17 September marks World Patient Safety Day, a day organised by the World Health Organization to put focus on the fundamental principle of medicine – first, do no harm. On this day, in midst of the coronavirus pandemic, let’s take a look at why plastics are essential to the safety of patients and health workers:
Historically, one of the most formidable challenges in healthcare has been to keep diseases from spreading. Prior to the middle of the 20th century, medical devices were made of metal, ceramics or glass and intended for multi-use. With the introduction of single-use, plastics-based devices at a large scale in the 1960s it was suddenly possible to eliminate most of the dangerous cross-contamination between patients and also make hospitals safer environments for those working there.
However, disposable does not mean unrecyclable. The majority of single-use medical devices such as oxygen masks, medical tubing and blood bags are made from PVC, a safe, versatile and affordable material that can be easily recycled. In several parts of the world, hospitals safely collect PVC-based medical devices and recycle them into useful products.
In the past, containers for medicines, blood and other fluids were made of glass. When robust plastic-based containers were introduced in the 1950s, it meant a great leap for patient safety, as well as the safety of healthcare workers. The first time plastic showed its worth was during the Korean War when PVC blood bags that could withstand being dropped from the air saved thousands of soldiers’ lives. Today, the robust blood bags continue to save lives. In Rwanda, for instance, drones deliver blood in PVC blood bags to remote parts of the country.
Good hygiene is imperative to any hospital environment. The European Centre for Disease Prevention and Control states that infections occurring in clinical environments represent a serious threat to public health. Each year more than 4 million patients in the EU contract infections from hospital exposures and 37,000 unnecessary deaths result due to such infections.
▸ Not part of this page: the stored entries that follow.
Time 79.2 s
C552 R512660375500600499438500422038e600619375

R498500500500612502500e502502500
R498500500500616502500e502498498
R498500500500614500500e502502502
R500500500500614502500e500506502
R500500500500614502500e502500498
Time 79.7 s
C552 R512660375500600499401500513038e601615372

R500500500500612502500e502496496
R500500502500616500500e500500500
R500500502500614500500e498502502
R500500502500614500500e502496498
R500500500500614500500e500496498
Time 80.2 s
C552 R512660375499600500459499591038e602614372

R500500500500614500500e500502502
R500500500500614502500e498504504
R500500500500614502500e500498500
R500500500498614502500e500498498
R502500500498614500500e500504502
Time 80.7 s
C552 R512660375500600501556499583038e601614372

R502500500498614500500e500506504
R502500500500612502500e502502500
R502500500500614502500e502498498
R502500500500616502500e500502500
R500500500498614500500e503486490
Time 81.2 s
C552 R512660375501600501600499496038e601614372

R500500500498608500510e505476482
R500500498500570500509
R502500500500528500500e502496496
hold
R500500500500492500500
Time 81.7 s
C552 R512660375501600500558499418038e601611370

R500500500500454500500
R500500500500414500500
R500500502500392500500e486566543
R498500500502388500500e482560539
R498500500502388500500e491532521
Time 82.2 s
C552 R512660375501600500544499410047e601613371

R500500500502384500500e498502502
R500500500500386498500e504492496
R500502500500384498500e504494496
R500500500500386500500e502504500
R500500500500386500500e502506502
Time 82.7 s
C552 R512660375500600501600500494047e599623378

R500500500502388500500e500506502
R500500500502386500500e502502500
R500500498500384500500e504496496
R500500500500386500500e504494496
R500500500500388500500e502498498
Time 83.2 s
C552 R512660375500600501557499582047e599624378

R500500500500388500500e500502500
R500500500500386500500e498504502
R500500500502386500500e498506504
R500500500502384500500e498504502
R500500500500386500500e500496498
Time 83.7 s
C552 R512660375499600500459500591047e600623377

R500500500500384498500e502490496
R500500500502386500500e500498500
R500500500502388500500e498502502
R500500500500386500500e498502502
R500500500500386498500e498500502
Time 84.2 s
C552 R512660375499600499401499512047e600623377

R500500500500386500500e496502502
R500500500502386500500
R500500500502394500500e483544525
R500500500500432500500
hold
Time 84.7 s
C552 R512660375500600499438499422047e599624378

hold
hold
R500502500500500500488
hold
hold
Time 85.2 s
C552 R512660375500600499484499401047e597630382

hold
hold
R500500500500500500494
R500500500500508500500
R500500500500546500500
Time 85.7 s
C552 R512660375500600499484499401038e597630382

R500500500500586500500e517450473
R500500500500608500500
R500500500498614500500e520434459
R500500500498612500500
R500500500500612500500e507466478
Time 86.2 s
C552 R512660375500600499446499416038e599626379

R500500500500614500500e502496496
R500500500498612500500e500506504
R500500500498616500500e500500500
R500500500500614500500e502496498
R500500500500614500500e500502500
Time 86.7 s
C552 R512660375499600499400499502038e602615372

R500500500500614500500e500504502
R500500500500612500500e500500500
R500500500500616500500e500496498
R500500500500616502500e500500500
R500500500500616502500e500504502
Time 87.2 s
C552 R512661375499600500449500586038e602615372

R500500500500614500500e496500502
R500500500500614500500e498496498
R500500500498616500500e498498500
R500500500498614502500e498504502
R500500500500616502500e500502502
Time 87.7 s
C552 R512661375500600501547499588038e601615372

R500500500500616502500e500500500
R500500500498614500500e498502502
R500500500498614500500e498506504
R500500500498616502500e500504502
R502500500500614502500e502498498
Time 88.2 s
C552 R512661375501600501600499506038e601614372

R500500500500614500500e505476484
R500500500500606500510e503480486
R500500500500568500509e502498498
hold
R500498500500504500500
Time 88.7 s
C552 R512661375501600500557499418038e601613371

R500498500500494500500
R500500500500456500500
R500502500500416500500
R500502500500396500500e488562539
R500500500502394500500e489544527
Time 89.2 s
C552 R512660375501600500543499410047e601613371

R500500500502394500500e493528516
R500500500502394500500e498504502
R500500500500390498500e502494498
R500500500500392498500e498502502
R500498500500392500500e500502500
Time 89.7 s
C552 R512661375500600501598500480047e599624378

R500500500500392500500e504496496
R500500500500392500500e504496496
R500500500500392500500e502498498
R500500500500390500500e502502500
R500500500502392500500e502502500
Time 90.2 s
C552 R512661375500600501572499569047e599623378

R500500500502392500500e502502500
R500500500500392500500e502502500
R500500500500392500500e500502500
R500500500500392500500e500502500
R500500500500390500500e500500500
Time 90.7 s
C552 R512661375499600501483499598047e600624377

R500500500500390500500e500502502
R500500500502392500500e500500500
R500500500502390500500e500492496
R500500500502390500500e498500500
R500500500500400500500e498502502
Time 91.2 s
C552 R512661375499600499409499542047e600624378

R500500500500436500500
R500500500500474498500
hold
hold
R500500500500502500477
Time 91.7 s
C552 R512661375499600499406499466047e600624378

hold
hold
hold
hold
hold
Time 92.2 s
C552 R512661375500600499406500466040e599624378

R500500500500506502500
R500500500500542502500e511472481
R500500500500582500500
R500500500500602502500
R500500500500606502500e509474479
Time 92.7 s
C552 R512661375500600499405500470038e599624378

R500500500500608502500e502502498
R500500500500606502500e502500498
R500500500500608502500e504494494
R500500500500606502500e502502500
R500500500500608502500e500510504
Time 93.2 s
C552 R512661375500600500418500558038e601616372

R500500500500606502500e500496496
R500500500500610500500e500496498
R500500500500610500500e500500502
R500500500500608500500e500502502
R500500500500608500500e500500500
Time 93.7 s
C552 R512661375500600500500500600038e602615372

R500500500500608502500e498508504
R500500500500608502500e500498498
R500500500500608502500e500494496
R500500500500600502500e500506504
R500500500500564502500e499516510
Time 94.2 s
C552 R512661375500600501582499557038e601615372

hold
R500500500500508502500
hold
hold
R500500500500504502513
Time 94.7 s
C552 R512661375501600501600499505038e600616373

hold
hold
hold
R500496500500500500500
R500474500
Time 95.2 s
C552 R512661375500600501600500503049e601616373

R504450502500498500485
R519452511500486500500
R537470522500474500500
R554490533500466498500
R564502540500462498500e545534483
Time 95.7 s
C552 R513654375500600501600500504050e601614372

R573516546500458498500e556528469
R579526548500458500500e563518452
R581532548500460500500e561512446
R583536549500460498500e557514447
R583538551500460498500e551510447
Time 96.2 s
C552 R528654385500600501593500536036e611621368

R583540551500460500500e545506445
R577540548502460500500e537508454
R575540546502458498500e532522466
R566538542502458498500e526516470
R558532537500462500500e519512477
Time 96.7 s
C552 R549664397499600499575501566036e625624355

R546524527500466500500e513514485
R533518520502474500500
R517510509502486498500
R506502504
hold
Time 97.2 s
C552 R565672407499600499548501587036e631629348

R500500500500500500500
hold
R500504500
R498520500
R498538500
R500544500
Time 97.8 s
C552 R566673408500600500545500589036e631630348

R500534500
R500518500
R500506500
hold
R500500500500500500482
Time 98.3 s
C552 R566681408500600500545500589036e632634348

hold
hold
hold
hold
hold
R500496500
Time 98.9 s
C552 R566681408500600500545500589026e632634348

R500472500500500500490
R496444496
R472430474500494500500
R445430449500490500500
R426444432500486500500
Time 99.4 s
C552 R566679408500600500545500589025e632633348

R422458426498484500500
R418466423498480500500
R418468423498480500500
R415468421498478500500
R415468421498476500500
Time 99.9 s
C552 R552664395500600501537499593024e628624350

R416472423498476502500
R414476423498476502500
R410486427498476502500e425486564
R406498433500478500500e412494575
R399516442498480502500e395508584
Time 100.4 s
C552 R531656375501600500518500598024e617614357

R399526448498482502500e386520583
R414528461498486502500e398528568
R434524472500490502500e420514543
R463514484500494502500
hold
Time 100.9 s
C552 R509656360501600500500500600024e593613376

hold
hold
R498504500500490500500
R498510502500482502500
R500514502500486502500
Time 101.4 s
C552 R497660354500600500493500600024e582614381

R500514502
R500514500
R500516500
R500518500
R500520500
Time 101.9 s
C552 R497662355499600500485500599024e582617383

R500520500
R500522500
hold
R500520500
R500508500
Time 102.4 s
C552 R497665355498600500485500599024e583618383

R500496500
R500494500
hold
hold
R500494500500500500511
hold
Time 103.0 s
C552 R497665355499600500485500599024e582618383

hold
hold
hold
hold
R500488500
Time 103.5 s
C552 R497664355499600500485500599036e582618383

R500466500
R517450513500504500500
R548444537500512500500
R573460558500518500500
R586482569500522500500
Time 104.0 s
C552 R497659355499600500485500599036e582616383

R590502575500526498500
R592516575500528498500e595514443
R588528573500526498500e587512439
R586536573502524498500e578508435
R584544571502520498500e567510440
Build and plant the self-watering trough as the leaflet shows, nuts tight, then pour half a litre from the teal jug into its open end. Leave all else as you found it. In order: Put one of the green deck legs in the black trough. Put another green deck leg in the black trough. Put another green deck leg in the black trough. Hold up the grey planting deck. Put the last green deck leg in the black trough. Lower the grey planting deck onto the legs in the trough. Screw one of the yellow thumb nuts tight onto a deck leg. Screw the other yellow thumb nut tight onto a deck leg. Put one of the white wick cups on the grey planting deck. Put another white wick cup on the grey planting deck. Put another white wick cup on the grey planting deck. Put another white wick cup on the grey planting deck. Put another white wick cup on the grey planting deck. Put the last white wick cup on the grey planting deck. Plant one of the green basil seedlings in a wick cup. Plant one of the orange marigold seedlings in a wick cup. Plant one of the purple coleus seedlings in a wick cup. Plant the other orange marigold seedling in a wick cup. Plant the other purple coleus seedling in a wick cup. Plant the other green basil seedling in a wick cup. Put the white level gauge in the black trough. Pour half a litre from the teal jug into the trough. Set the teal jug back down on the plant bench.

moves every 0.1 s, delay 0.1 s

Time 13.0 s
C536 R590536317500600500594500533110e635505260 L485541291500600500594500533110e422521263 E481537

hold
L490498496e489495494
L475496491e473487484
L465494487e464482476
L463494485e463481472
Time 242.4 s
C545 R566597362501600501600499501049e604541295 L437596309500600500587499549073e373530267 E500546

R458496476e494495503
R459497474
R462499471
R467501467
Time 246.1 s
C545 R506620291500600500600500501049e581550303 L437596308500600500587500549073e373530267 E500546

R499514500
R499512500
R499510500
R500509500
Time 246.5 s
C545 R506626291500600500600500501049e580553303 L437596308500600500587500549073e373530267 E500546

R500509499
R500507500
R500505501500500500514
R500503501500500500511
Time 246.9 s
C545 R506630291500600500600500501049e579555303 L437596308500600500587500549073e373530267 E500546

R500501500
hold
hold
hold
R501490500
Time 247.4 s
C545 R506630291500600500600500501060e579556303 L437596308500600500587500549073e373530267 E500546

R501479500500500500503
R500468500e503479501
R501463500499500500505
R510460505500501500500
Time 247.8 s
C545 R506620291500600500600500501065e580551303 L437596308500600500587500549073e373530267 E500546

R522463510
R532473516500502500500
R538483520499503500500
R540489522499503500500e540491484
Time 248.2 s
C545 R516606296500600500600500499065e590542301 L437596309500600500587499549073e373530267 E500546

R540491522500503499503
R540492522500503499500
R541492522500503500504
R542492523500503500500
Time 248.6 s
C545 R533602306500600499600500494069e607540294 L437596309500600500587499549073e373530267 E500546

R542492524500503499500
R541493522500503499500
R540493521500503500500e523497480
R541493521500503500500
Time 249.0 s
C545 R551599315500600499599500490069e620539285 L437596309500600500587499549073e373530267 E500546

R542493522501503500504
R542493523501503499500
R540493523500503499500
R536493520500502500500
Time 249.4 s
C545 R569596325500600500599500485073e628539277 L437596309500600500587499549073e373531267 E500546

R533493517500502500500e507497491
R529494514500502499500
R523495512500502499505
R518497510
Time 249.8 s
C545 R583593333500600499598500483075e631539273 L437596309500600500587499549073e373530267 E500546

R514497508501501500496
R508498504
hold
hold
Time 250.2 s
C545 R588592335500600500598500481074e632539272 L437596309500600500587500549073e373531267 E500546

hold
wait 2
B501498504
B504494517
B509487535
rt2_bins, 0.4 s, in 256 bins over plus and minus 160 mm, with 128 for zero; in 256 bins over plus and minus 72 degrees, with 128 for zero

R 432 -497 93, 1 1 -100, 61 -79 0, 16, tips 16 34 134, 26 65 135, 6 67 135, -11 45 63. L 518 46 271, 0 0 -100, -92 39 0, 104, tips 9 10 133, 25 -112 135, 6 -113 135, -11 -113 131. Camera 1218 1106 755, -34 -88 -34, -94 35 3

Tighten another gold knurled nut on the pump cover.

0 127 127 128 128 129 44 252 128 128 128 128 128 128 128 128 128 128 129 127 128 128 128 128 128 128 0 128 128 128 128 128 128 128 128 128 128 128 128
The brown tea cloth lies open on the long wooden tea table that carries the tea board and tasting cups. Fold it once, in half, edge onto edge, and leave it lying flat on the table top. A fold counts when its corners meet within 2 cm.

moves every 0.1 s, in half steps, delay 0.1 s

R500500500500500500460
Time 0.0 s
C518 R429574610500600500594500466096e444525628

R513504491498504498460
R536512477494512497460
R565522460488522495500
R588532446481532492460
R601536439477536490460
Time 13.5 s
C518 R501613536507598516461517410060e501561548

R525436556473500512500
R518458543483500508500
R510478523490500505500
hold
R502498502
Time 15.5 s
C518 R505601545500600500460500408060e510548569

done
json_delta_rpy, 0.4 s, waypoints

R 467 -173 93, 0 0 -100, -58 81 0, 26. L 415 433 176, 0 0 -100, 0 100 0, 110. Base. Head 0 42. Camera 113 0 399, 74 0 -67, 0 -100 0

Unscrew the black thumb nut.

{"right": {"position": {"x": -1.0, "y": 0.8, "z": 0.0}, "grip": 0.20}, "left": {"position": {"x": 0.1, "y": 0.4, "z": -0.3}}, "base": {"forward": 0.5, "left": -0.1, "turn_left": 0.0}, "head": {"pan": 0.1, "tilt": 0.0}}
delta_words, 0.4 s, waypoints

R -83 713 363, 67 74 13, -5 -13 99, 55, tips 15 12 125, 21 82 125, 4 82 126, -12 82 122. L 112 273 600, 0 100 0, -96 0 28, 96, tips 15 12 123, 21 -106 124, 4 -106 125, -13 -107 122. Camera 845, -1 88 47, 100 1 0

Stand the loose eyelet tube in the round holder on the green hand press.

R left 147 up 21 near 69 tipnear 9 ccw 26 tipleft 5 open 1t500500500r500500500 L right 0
Vinyl flooring, ceiling and wall coverings are widespread in hospitals and help to create safe environments, thanks to the polymer’s unique hygienic properties.
Due to plastics’ extreme versatility, designers have endless options to create life-saving medical products for diagnostics, treatment and care. From the ever growing array of disposable medical devices over the personal protection equipment that have become essential during the coronavirus pandemic to hygienic hospital interiors, plastics are the basis. At the same time, plastics are key to the high-tech computer-based equipment that have come to play a more and more important role in healthcare.
Cost is a barrier to safe, quality healthcare. As plastics in general, and PVC in particular, are affordable and extremely versatile, their introduction in healthcare in the 1960s played a huge role in allowing more and more people around the world access to safe healthcare. With rising global populations and growing demand for quality healthcare, cost-efficiency will only become more important in the coming decades.